Vestirnos no es solo cubrir el cuerpo: es habitar el mundo.
Cada prenda que elegimos, cada textura que roza nuestra piel, dice algo de nosotres, pero también del planeta que pisamos. En ese acto íntimo y cotidiano del vestir, llevamos historias, geografías, materias primas, manos ajenas que cosen en silencio.
Hoy, en el Día de la Tierra, volvemos a mirar ese vínculo entre moda y planeta. Y la escena no es alentadora. El fast fashion –esa maquinaria veloz que fabrica deseo desechable– sigue produciendo sin pausa, ignorando los límites del ecosistema. Las estadísticas gritan: toneladas de ropa descartada, ríos teñidos con químicos, aire contaminado por fibras sintéticas. El precio de lo “barato” lo paga la Tierra.

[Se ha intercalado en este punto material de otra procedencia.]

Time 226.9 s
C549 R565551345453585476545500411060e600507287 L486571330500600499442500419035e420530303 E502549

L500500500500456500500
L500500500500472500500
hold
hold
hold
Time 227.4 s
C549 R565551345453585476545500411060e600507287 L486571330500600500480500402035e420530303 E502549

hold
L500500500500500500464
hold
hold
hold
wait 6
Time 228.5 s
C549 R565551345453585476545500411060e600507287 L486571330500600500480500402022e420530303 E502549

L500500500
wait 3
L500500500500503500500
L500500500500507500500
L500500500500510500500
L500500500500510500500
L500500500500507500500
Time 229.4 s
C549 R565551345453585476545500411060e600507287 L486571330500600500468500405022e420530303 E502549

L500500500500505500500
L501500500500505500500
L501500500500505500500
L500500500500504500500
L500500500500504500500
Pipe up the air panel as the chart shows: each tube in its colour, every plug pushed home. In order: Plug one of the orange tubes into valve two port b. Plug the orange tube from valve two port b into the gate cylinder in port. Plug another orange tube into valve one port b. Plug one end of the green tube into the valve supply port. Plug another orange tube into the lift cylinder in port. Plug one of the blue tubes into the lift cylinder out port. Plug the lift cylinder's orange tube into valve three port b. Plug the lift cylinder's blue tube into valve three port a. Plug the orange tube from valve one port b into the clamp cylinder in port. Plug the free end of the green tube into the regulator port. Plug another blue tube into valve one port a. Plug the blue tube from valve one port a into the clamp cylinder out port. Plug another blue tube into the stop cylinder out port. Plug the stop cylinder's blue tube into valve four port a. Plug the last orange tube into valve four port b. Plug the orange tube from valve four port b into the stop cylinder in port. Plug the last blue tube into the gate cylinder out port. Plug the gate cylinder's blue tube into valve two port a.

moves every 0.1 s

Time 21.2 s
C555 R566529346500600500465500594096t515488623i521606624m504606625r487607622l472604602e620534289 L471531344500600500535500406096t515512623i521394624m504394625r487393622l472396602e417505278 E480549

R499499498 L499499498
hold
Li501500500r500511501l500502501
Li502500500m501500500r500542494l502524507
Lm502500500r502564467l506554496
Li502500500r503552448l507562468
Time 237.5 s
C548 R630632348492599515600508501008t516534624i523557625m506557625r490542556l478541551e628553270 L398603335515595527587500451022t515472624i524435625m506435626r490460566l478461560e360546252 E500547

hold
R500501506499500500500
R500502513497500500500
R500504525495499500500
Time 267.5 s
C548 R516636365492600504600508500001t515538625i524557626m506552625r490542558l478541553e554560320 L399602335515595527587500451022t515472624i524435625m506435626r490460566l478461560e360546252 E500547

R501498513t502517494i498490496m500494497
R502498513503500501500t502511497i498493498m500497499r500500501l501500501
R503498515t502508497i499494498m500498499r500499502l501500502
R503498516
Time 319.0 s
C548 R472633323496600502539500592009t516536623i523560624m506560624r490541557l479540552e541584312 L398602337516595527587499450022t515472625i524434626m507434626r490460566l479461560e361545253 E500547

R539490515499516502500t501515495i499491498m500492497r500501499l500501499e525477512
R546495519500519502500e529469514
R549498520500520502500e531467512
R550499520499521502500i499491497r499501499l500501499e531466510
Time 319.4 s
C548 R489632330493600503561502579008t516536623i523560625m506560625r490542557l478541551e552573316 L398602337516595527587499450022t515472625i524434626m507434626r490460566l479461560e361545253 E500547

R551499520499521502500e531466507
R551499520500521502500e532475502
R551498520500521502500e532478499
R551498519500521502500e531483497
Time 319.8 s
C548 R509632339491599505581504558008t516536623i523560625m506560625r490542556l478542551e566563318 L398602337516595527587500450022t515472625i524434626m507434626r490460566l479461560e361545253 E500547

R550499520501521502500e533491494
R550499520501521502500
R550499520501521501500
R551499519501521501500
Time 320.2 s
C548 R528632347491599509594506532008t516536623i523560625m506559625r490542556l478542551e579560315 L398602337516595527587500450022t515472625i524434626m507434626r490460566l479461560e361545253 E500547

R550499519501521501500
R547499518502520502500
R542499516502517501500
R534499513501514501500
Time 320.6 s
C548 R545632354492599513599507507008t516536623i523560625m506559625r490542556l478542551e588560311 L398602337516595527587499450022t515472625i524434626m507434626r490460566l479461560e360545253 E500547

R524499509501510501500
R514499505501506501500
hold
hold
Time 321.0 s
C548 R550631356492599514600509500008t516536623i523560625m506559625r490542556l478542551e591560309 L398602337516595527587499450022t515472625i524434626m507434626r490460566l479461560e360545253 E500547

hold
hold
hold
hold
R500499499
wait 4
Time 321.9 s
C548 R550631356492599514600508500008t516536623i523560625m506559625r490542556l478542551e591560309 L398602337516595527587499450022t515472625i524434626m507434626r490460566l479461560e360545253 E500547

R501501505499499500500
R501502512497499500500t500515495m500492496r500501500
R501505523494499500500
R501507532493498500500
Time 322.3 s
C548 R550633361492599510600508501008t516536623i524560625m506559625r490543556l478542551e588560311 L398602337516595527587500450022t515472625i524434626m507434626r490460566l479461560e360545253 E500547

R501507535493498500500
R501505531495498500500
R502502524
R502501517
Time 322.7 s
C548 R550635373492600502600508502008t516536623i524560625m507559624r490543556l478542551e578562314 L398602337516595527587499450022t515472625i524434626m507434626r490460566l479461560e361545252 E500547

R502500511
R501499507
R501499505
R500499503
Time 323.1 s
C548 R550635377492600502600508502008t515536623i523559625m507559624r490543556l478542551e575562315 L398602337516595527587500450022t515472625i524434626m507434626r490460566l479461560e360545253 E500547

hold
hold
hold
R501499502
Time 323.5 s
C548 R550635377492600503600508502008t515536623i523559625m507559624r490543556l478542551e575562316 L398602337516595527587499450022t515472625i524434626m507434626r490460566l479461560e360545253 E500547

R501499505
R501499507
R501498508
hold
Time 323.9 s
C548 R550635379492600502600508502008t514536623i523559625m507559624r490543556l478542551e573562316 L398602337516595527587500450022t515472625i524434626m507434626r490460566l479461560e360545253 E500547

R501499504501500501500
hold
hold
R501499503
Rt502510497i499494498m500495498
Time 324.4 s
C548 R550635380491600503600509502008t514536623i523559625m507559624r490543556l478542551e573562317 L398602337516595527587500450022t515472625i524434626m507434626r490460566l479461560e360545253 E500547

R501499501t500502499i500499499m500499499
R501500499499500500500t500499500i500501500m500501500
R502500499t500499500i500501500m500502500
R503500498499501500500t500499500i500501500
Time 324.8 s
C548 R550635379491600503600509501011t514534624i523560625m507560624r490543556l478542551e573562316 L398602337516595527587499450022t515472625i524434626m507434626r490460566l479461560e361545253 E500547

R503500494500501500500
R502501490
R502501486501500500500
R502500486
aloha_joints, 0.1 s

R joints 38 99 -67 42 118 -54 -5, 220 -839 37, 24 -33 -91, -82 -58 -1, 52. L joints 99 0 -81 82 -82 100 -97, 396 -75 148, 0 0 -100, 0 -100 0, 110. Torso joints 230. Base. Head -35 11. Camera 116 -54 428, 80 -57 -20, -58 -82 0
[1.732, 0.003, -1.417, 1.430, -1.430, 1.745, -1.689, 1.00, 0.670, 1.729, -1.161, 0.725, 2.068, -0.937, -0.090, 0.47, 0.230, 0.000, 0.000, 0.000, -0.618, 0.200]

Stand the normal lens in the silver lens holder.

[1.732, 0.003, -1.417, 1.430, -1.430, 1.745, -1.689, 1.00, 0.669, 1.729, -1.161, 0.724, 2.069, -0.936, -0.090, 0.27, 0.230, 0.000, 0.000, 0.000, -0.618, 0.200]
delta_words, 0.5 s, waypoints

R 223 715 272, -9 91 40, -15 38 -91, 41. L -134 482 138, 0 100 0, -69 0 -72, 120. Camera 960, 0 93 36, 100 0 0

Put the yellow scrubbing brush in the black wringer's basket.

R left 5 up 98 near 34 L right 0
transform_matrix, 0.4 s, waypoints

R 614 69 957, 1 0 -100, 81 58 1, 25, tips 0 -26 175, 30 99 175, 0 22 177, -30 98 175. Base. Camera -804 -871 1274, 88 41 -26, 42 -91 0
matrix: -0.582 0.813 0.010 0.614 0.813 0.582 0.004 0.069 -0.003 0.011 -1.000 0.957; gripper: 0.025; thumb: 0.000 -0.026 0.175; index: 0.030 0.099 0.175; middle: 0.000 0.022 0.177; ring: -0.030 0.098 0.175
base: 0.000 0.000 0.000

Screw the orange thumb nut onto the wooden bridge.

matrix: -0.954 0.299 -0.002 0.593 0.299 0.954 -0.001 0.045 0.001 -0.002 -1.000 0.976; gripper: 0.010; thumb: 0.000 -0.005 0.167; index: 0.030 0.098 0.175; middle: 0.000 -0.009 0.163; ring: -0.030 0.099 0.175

La sostenibilidad, en este contexto, aparece flaca, usada, vacía. Se repite como eslogan, pero pocas veces se encarna. Porque no se trata solo de materiales reciclados o etiquetas verdes: se trata de ritmo, de escala, de deseo. ¿Para qué y para quién se produce tanto?
¿Hay esperanza? Sí. En quienes eligen menos, pero mejor. En quienes reparan, heredan, intercambian. En quienes vuelven al oficio y dignifican el hacer textil. En cada pregunta que incomoda: ¿lo necesito? ¿quién lo hizo? ¿cuánto durará esto?
Pero el tiempo no espera. No hay planeta B.
Y tal vez no alcanza con preguntarse quién hizo mi prenda.
Tal vez haga falta mirar más hondo: interesarnos por el trabajo del otro, por sus condiciones, por el entramado humano detrás de cada costura.
Preguntarnos si estamos tomando conciencia o si simplemente estamos vistiendo otra moda. Vestirnos también es una forma de habitar.
Quizás sea tiempo de habitar con más cuidado. Con más respeto. Con más memoria. Porque la Tierra no es tendencia. Es hogar.